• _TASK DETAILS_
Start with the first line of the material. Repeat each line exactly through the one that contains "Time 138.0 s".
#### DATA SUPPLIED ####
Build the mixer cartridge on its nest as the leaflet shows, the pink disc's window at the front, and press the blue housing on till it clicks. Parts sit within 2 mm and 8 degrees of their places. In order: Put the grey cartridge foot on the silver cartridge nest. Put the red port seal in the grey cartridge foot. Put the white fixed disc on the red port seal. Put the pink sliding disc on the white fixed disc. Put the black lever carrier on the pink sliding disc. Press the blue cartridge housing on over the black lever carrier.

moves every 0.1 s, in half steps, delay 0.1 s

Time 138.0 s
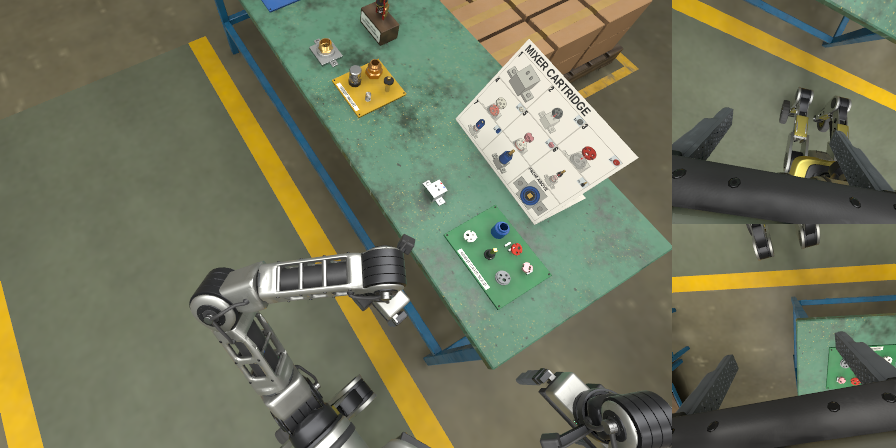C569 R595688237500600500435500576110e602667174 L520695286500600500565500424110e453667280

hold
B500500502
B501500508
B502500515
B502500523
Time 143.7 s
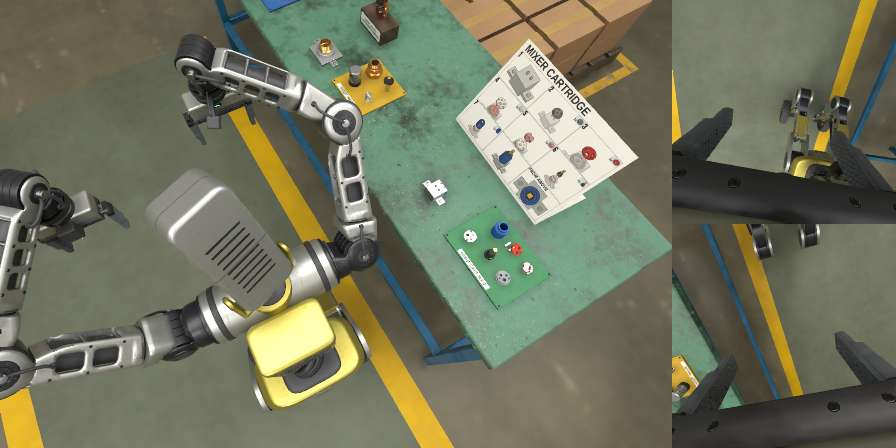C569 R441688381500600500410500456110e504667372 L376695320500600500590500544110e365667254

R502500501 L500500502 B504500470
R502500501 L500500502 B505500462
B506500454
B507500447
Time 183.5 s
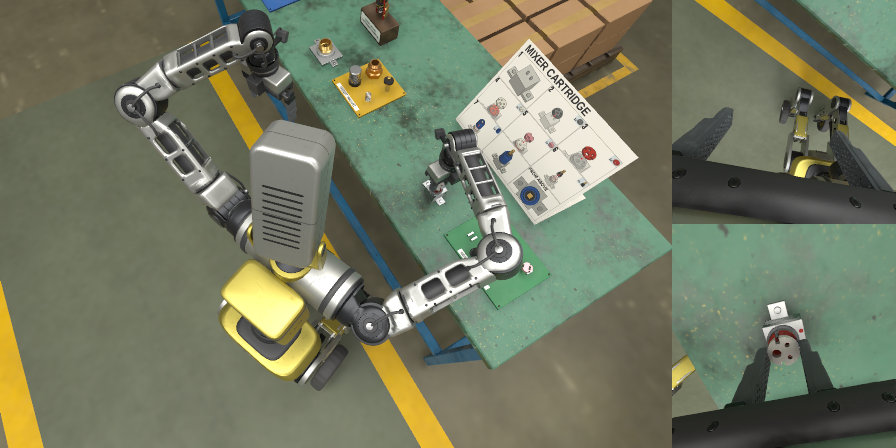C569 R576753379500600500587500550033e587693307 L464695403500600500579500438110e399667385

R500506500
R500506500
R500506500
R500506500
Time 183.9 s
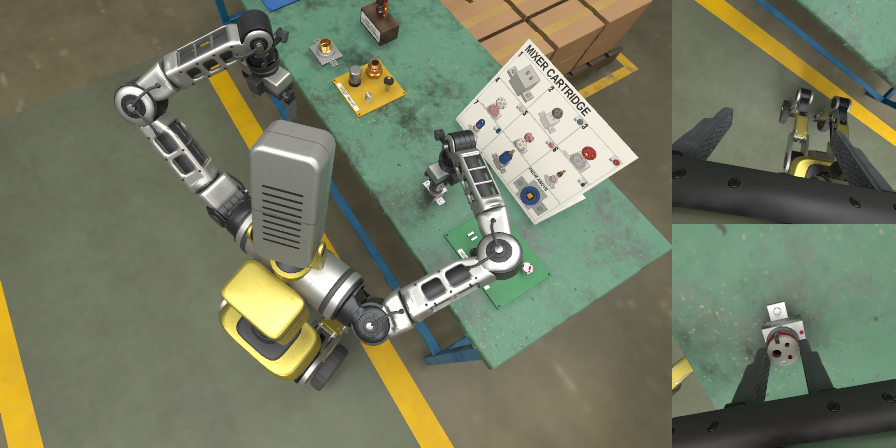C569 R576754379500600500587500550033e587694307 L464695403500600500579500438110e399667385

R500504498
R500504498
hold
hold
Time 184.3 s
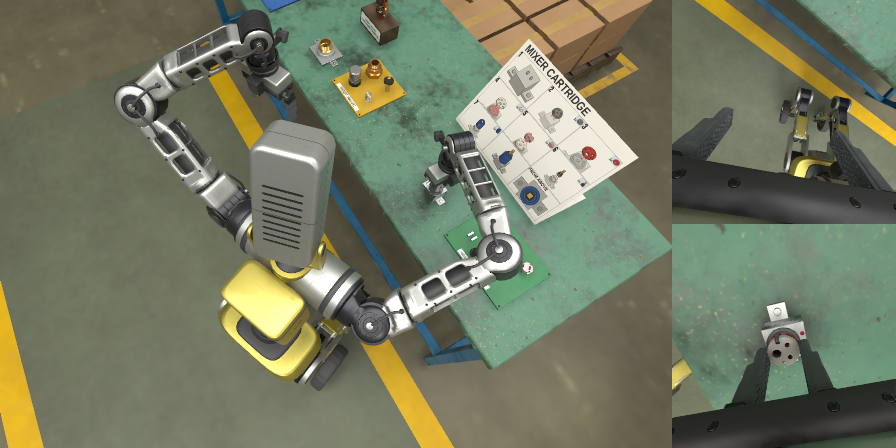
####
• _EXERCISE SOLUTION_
Build the mixer cartridge on its nest as the leaflet shows, the pink disc's window at the front, and press the blue housing on till it clicks. Parts sit within 2 mm and 8 degrees of their places. In order: Put the grey cartridge foot on the silver cartridge nest. Put the red port seal in the grey cartridge foot. Put the white fixed disc on the red port seal. Put the pink sliding disc on the white fixed disc. Put the black lever carrier on the pink sliding disc. Press the blue cartridge housing on over the black lever carrier.

moves every 0.1 s, in half steps, delay 0.1 s

Time 138.0 s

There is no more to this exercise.